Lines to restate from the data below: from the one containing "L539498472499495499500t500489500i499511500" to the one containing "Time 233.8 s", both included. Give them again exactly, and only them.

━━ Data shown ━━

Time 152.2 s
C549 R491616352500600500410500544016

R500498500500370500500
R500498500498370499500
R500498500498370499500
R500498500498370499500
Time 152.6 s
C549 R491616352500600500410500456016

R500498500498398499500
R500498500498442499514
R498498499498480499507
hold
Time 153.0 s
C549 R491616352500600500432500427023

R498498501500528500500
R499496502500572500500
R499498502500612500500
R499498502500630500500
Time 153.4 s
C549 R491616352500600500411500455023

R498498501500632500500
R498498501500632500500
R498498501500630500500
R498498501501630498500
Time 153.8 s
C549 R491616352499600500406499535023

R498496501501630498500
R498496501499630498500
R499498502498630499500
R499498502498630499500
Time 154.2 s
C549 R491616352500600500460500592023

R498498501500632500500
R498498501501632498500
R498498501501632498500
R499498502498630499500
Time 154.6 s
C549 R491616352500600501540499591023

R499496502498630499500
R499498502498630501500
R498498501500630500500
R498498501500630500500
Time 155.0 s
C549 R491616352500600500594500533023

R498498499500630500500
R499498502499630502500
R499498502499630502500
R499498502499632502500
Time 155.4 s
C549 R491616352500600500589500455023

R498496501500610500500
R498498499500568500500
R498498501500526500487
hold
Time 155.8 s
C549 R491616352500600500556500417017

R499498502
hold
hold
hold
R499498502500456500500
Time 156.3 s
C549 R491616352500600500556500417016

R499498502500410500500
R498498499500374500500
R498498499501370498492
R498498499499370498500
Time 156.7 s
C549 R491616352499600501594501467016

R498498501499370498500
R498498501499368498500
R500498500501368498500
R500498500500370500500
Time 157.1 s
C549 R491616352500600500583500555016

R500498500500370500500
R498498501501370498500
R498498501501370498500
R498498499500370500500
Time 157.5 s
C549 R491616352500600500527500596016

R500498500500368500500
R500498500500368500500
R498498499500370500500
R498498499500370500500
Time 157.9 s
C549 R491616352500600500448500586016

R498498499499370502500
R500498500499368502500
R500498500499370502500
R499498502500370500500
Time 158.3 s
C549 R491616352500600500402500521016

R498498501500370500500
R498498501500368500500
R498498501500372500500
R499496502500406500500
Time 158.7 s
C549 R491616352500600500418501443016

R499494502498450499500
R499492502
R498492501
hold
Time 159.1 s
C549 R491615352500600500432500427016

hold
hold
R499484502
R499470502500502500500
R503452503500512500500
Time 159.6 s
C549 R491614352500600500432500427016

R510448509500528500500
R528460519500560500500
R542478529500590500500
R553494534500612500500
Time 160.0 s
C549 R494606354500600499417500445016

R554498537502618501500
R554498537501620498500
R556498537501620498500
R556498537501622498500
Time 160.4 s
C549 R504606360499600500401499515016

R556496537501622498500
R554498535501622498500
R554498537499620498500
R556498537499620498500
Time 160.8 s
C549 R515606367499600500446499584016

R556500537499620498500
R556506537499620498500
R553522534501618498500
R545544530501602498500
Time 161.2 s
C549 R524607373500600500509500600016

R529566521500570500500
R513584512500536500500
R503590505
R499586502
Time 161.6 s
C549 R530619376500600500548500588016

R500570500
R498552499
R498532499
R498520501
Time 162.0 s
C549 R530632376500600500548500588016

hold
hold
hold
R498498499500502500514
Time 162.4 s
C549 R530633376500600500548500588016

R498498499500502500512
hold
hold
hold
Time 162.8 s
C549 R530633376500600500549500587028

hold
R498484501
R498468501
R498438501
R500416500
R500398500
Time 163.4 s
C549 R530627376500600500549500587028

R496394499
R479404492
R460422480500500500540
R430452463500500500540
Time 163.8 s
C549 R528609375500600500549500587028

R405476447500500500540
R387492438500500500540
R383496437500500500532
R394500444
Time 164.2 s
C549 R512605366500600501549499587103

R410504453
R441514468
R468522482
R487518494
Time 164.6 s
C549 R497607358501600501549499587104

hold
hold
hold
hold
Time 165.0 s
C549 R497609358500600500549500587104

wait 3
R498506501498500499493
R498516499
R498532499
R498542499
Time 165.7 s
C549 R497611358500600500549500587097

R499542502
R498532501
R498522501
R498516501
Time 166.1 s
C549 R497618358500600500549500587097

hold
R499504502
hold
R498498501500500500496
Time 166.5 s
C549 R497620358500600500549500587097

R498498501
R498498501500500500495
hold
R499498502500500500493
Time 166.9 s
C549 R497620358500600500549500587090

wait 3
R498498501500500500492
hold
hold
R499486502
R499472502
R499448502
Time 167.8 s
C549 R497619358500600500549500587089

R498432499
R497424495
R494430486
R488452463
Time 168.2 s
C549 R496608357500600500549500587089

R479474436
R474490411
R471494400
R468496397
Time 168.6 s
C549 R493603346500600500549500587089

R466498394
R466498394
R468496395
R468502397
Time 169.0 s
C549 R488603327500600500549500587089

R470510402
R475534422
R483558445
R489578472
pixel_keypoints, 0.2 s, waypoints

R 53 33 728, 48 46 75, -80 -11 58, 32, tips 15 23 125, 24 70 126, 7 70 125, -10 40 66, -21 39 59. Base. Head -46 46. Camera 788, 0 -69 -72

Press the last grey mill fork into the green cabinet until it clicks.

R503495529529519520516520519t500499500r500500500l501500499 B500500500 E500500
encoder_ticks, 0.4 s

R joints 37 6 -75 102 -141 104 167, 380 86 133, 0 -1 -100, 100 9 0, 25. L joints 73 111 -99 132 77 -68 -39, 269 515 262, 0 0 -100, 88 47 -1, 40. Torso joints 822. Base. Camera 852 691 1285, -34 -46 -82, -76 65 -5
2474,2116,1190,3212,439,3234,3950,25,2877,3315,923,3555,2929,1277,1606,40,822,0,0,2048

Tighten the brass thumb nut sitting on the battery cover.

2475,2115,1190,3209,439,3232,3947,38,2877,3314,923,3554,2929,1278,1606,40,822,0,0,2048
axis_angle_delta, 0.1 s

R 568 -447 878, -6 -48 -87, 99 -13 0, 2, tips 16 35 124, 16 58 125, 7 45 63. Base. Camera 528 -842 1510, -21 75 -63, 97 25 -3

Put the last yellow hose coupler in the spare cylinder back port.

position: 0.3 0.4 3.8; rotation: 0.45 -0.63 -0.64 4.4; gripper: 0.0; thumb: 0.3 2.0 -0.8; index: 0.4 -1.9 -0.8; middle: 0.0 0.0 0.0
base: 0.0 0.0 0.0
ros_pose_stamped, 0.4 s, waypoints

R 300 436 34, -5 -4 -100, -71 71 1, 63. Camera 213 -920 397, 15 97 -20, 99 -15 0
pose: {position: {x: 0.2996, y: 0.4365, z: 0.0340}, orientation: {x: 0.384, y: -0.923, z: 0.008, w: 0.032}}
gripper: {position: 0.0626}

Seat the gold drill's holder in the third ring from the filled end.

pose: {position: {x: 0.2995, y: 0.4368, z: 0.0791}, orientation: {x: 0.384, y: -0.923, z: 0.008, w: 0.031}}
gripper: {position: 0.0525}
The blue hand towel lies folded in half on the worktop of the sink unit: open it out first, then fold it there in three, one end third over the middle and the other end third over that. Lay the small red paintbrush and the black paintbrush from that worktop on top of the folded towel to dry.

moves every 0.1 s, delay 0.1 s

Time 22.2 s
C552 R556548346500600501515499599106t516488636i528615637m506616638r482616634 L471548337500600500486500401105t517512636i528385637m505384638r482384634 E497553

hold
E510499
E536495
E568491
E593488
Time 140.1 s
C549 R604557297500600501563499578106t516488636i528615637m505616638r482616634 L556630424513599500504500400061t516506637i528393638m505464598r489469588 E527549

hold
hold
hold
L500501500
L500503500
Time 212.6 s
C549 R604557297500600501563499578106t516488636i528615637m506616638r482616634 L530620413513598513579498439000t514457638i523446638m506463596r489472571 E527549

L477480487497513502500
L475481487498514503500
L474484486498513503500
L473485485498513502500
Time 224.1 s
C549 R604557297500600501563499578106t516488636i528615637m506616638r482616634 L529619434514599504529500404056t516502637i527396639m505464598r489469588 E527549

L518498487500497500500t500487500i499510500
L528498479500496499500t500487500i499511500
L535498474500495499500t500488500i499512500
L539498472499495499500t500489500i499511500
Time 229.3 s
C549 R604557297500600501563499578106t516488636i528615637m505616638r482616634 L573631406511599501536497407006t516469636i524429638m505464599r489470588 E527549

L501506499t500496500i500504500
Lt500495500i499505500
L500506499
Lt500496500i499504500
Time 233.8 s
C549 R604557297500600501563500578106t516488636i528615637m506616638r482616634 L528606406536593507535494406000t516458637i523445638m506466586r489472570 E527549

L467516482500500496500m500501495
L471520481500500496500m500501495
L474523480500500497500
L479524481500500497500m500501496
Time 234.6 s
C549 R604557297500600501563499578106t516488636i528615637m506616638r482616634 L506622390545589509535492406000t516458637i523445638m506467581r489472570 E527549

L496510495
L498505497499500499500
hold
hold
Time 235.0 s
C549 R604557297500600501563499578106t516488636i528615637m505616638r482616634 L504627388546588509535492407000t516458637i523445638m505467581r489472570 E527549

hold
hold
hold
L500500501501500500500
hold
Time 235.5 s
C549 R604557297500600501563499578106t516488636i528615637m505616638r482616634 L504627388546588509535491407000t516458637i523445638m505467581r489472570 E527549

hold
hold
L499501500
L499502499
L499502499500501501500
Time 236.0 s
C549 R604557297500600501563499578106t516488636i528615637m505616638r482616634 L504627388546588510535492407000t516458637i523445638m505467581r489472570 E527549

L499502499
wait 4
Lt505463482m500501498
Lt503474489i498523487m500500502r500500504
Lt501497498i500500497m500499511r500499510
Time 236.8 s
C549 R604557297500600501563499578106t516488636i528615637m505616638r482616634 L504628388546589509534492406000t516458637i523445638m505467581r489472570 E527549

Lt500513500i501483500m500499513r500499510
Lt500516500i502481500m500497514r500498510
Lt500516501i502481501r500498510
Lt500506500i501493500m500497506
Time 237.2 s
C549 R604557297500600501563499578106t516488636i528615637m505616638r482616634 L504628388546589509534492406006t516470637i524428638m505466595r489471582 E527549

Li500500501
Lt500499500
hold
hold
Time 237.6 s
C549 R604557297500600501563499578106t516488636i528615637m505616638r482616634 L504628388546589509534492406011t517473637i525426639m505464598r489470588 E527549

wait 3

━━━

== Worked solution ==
L539498472499495499500t500489500i499511500
Time 229.3 s
C549 R604557297500600501563499578106t516488636i528615637m505616638r482616634 L573631406511599501536497407006t516469636i524429638m505464599r489470588 E527549

L501506499t500496500i500504500
Lt500495500i499505500
L500506499
Lt500496500i499504500
Time 233.8 s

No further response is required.